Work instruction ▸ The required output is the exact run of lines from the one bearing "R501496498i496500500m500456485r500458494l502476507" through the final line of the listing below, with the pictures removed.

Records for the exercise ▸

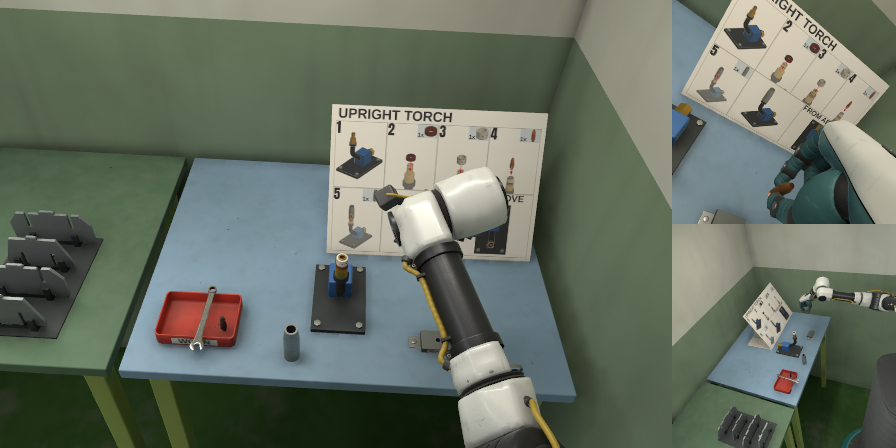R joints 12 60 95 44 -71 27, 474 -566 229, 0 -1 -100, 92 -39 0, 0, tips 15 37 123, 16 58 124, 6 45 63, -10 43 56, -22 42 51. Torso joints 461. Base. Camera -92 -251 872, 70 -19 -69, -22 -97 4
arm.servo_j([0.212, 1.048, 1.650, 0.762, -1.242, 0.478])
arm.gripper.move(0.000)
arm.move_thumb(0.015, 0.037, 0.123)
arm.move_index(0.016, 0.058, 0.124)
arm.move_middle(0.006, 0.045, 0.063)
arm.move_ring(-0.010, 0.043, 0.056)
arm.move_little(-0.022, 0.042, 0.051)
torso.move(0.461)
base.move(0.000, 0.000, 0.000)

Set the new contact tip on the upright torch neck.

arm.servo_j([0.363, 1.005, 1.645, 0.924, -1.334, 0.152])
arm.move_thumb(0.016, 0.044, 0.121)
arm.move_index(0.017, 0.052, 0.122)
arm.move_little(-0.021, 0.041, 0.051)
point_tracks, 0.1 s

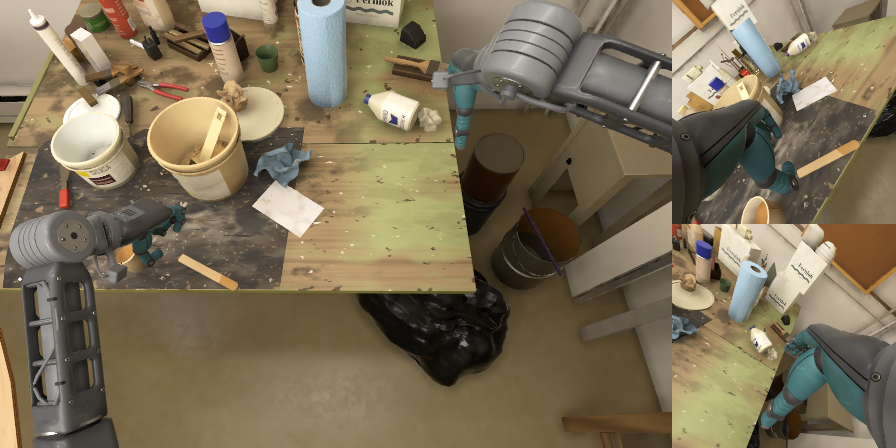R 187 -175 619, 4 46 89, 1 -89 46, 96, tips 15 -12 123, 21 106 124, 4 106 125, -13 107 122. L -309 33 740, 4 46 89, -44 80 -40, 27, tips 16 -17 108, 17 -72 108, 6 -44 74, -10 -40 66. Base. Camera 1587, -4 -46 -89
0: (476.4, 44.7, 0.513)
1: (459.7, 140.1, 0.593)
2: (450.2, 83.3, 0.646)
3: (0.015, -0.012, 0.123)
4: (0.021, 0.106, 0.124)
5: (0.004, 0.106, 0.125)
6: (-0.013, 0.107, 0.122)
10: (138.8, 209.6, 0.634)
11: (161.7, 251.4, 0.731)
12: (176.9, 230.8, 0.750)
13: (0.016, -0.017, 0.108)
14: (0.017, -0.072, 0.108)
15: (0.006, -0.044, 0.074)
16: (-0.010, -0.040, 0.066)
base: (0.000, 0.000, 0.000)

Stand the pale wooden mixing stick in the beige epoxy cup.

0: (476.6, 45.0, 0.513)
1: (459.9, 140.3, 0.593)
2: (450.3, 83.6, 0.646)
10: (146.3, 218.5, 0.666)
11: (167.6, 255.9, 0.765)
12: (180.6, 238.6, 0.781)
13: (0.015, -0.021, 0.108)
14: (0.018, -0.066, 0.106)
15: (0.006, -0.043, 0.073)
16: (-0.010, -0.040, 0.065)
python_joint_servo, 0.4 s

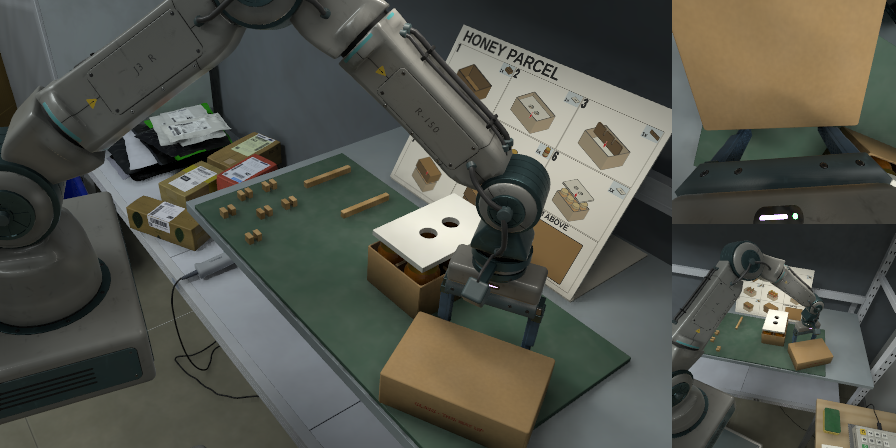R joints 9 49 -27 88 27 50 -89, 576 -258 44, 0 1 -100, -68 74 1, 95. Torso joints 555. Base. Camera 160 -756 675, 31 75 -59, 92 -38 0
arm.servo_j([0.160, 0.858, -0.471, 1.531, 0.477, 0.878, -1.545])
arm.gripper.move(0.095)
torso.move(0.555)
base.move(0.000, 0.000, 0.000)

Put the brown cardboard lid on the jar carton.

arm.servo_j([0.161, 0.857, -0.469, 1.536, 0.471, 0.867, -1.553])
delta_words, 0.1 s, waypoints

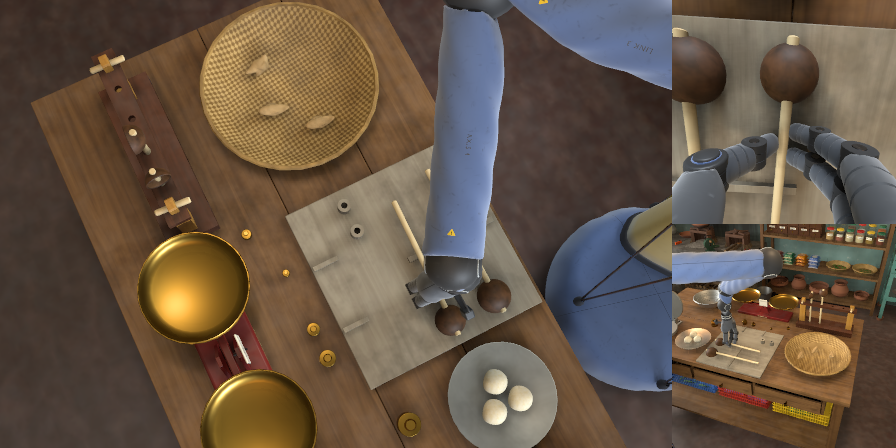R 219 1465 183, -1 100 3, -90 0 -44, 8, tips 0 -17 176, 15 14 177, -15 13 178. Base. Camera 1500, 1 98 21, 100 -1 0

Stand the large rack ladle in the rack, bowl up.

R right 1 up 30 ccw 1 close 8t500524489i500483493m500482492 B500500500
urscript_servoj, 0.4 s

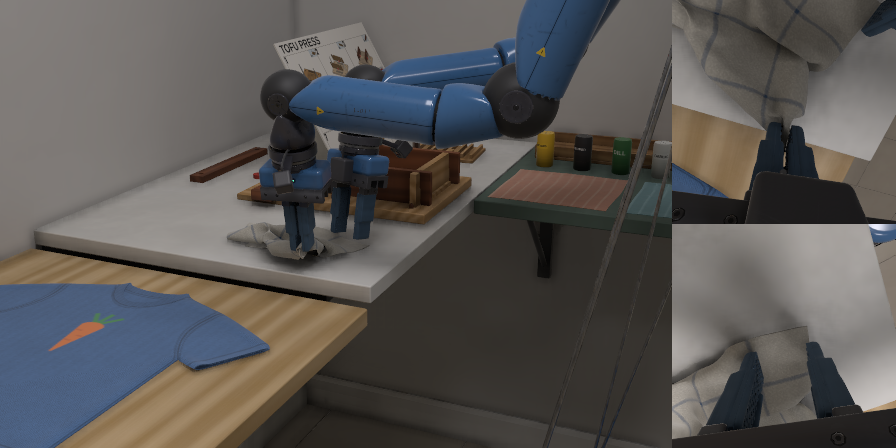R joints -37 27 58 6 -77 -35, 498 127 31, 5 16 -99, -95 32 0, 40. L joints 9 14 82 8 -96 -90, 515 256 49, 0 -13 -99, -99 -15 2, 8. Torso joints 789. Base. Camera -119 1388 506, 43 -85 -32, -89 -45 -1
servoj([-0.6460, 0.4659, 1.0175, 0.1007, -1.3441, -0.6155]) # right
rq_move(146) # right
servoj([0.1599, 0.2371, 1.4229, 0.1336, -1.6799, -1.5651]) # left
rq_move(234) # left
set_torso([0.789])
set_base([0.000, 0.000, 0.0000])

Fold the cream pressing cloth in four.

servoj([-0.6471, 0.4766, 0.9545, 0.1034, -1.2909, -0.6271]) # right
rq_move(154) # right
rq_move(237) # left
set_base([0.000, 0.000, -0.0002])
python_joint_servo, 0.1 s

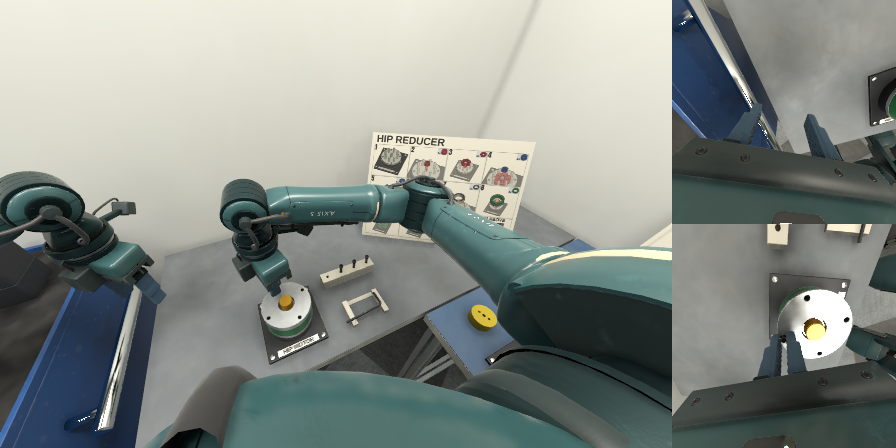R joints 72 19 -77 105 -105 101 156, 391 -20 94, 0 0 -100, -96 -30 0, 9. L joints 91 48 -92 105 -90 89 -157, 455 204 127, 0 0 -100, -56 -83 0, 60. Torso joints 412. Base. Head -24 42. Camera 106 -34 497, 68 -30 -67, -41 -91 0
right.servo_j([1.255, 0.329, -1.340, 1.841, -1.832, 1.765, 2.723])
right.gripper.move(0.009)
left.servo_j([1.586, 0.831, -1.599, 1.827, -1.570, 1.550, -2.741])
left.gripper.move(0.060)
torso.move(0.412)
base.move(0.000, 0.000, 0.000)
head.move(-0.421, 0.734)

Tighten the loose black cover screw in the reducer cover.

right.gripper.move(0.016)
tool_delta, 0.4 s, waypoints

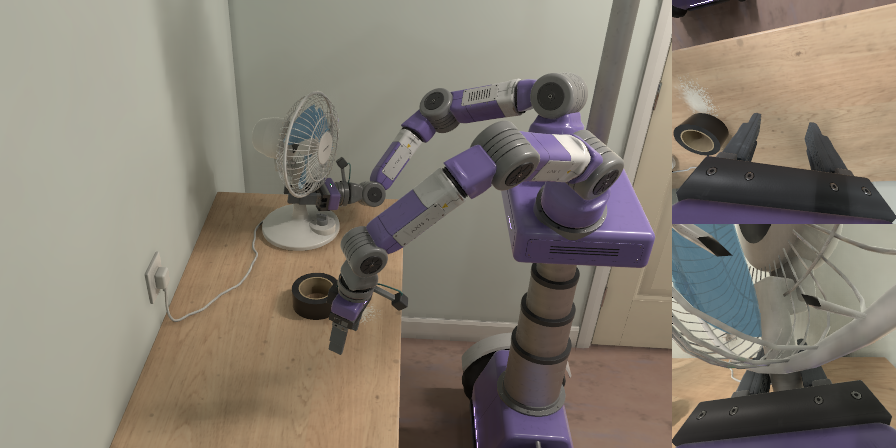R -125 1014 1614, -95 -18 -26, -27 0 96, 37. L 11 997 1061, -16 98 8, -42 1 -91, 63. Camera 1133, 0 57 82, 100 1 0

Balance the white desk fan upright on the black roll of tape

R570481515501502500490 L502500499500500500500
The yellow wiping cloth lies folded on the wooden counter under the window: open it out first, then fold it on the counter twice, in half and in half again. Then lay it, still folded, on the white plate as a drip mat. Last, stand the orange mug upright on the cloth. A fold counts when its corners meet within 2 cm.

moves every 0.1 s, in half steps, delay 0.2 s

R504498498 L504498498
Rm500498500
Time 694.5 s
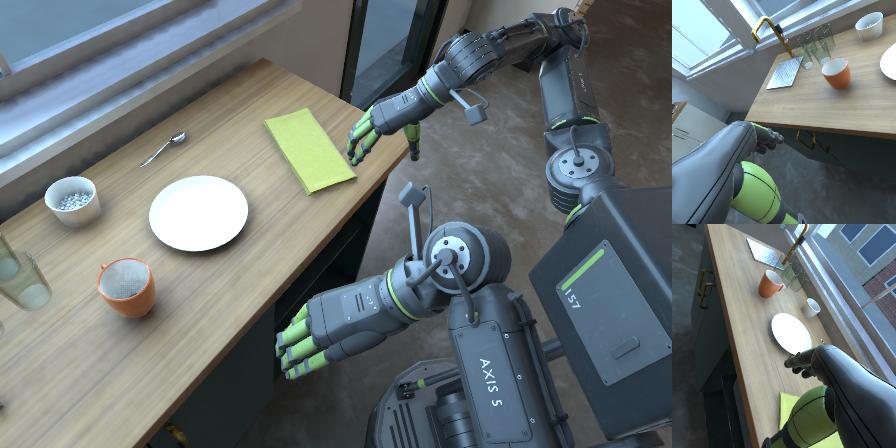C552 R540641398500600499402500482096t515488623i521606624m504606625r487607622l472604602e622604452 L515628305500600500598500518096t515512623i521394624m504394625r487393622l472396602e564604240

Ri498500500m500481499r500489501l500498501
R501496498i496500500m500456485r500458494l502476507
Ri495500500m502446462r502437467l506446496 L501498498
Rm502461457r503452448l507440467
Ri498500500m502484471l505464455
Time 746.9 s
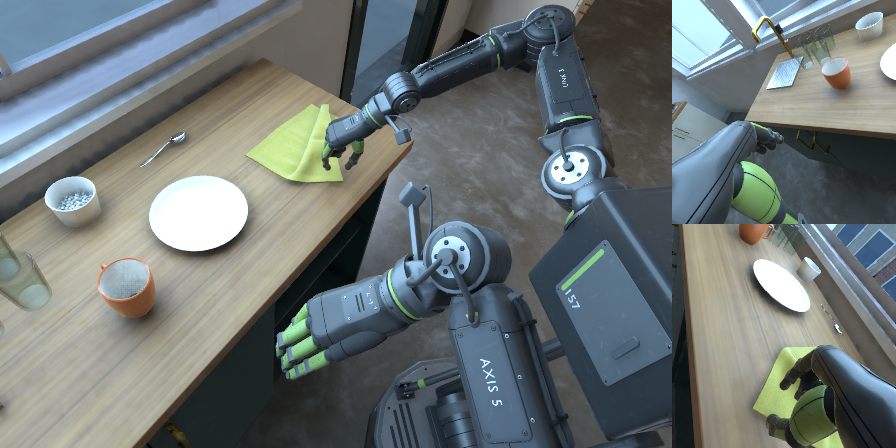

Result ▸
R501496498i496500500m500456485r500458494l502476507
Ri495500500m502446462r502437467l506446496 L501498498
Rm502461457r503452448l507440467
Ri498500500m502484471l505464455
Time 746.9 s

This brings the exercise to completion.